Je fais le tour des équipes chez Sixième Son en commençant toujours par ceux qui sont seuls. Une fois encore, Ramon à Barcelone. Adam en Australie en a gros sur le cœur. Après les incendies, ça fait beaucoup. Je parle à Laurent (Cochini, le DG de Sixieme Son). Sa voix est posée. Dès qu’il me répond, je pense à ce qu’il m’a dit la veille. Sa femme est enceinte de 8 mois. La maternité l’a informé que dans les conditions actuelles, il ne serait pas autorisé à l’accompagner ni à assister à l’accouchement. Dur. Il me dit que les équipes de l’agence sont de plus en plus sereines. « On se parle de plus en plus. Logique, on parle moins aux clients ». Ça le fait rire. Damir à Moscou me parle pour la première fois de la santé de sa mère. Une tumeur au cerveau, c’est déjà compliqué à vivre. Alors, si le virus passe par là. Son message sur Whatsapp s’arrête brutalement. Il reprend en disant « Toujours quelques projets en vue ». J’ouvre mes tableaux de bord et je bosse.
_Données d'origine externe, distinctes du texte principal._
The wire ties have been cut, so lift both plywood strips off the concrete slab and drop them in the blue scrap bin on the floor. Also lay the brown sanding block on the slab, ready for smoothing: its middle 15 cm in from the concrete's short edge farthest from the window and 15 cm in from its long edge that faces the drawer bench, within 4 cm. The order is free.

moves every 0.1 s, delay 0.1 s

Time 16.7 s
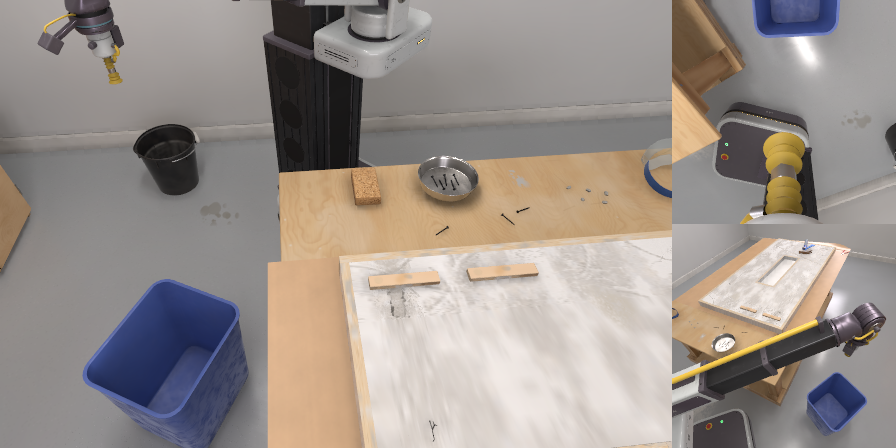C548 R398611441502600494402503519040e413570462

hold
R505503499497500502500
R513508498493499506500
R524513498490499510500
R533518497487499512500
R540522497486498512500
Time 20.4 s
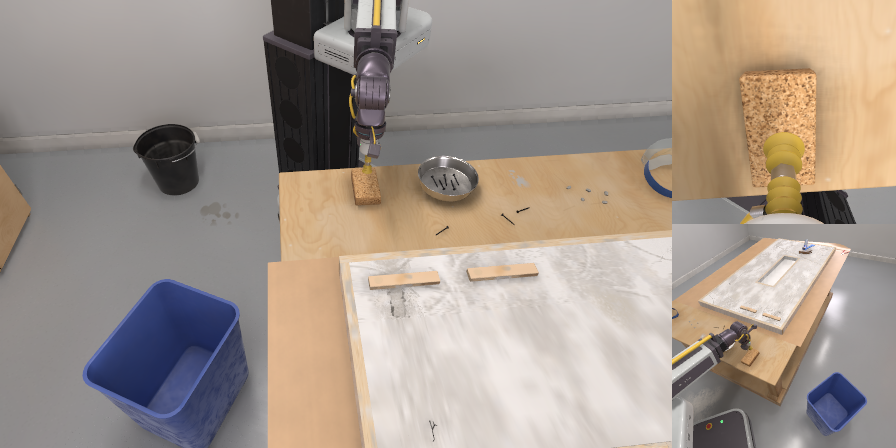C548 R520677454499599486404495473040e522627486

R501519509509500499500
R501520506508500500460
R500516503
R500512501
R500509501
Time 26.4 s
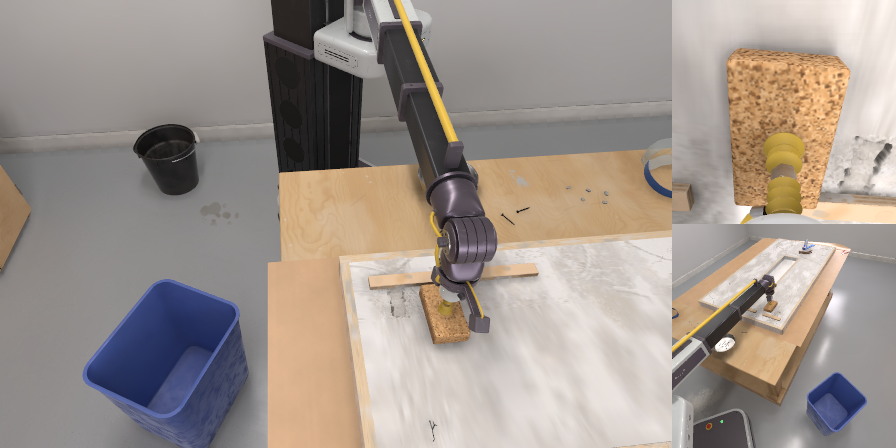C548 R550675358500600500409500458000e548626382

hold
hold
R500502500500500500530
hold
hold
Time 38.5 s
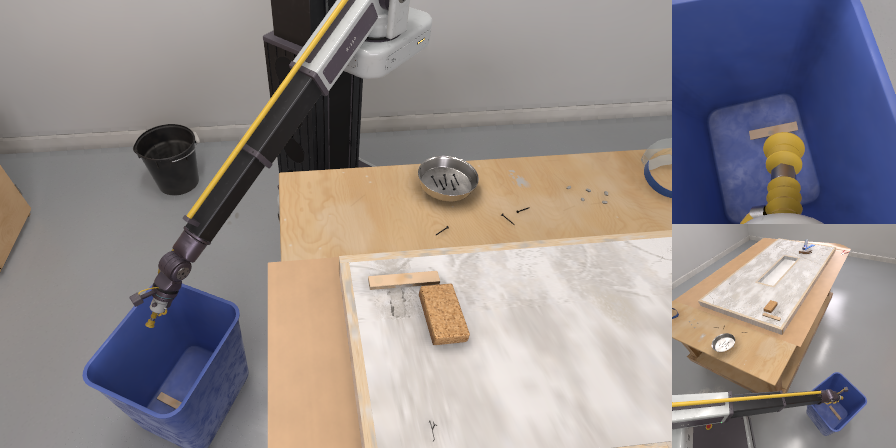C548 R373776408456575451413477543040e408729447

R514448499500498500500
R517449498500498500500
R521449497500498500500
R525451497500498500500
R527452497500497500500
J’espère que ce n’est pas un tournant. Deux membres de la famille restés en France sont testés positifs. Je l’apprends mais ne suis pas censé le savoir. Cordon sanitaire. Cordon de silence. Il ne faut affoler personne. Cette histoire qui me faisait rire au fond avec ce confinement bordélique en famille n’a plus les atours de la colonie de vacances. Je prends un coup. Évidemment, ces deux-là ont passé du temps en famille, il n’y a encore pas si longtemps. Rien à faire. Et le cordon de silence ne tiendra pas, car il faut identifier ceux qu’ils ont approchés récemment. On attend. Vivement que le temps passe et que rien ne se passe. J’ai du travail. Je prends une guitare. Je n’ai rien entendu. J’ai pris un coup.
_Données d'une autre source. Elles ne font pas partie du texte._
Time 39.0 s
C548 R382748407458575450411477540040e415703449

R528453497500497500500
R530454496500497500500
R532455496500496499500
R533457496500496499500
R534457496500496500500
Gabrielle vient me voir et je connais ce sourire. Elle a fait une bêtise. Entre 14h et 15h, le programme défini par Isa disait pour les petits « Atelier Dessin ». Sauf que je vois que le dessin de Gabrielle a des drôles de couleurs et une drôle d’odeur. Elle a dessiné avec du vernis à ongle. Et comme son dessin était beau, elle l’a étendu sur la moquette de mon bureau. Le proprio devrait apprécier. La caution n’était déjà depuis longtemps qu’un vague souvenir. M’en fous.

Soupe de lentilles ce soir. Et rien d’autre. Il faut un signe fort.  IL FAUT MANGER MOINS.

Je me couche tôt sans en avoir envie. Je me couche comme je ne l’ai jamais fait avant. Je ne pense pas au travail, ni à la journée de demain, ni à la trésorerie, ni aux créations à avancer, ni aux présentations à préparer. Je ne pense pas aux enfants. Je pense à ceux qui sont infectés et qui ne savent pas ce qui les attend. Je pense à ceux-là, à leurs parents, à ceux qui les entourent. Je pense au doute effroyable qui doit les étreindre. La nuit va être longue.